In examining the minute details Morín has seeded within the poems of Patient Zero, a certain sense of engagement will be required of the reader. But the tricks that the poet has mixed into his magic show of words seem almost self-working, and the reader will be drawn to full engagement in this body of writing, with ease. If not drawn, then compelled. Any reader of poetry will find poems like “Ai,” worthy of compulsion. Within “Ai,” Morín has constructed a delightful approach to elegy—at the very least, a form quite difficult to explore with any sense beyond mourning.

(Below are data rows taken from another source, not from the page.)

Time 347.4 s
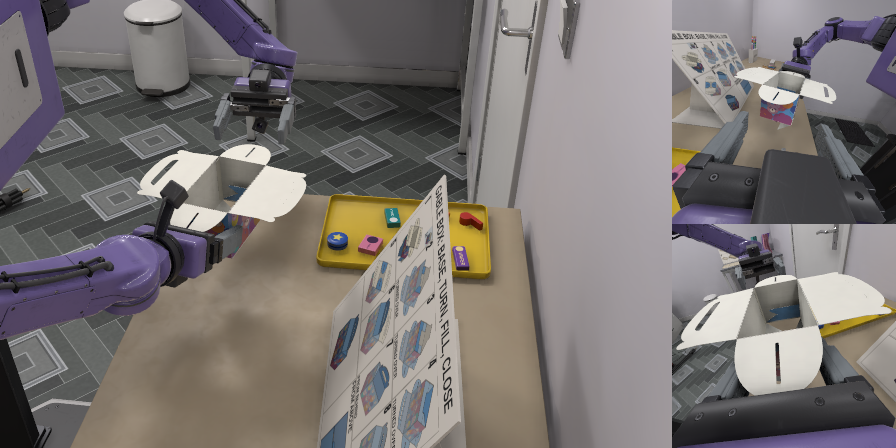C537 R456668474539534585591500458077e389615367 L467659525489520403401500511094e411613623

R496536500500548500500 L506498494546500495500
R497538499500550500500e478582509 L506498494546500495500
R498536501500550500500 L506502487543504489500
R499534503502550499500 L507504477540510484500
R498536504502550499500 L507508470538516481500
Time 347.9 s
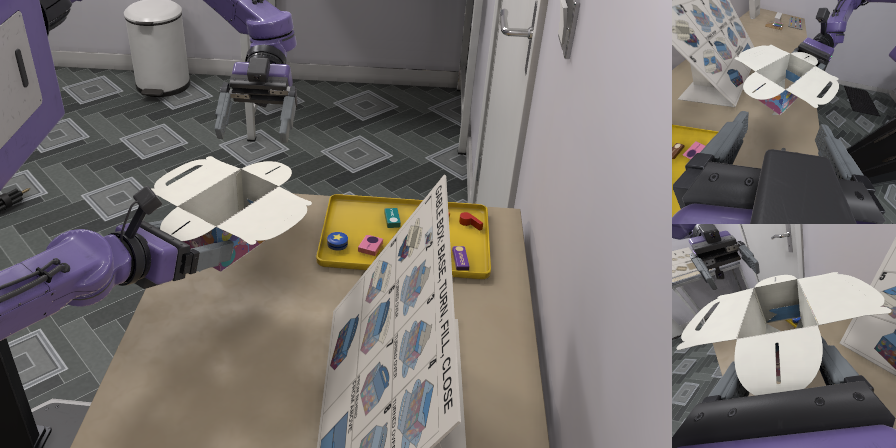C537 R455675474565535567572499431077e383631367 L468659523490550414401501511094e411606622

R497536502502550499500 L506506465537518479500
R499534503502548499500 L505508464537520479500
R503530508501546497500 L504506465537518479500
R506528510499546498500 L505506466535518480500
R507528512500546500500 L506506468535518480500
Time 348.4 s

Elegy as poetic discourse is an essential component of a poet’s expression. Yet elegy, without a doubt, presents barriers to its own expression in that it may always be measured as something just a little short of what is needed, for how does one quantify a life and what terms qualify as a whole in the painting of the true value of life, once lost?

Through “Ai,” Morín has stretched the structure of traditional elegy by creating an overview of the life of Ai Ogawa within the outline of the Periodic Table of Elements. To put it another way, the elegiac structure lies within a form of the Periodic Table. To make that possible, he has assigned an atomic weight, an atomic number, a melting point and has meted-out his elaboration of every other aspect normally found in elegy, in the category, “History and Uses.” Is Morín a poet to be reckoned with? Absolutely.

Tomás Morín is a poet engaged in the every day laborious work of poetry. But that is where his tie to run-of-the-mill poetics loses all of its threads. One could say he is an explorer engaging unknown adventure in his practice of poetry, and that description might hit closest to the mark. There is not a portion of Patient Zero that will not lead a reader to some new vistas to view, some unseen, thick-green valleys that lie just beyond what is mapped or to some depth no one has ever dreamed of descending.

Morín’s new book is one that begs to be read. It is more than engaging, more than new and different. Through its pages readers can see the emergence of a master, a poet whose terms are not just defined, they are ones he has crafted from an elemental dust previously unexplored. The bottom line? That Morín is a poet more than worthy of the title: Poet.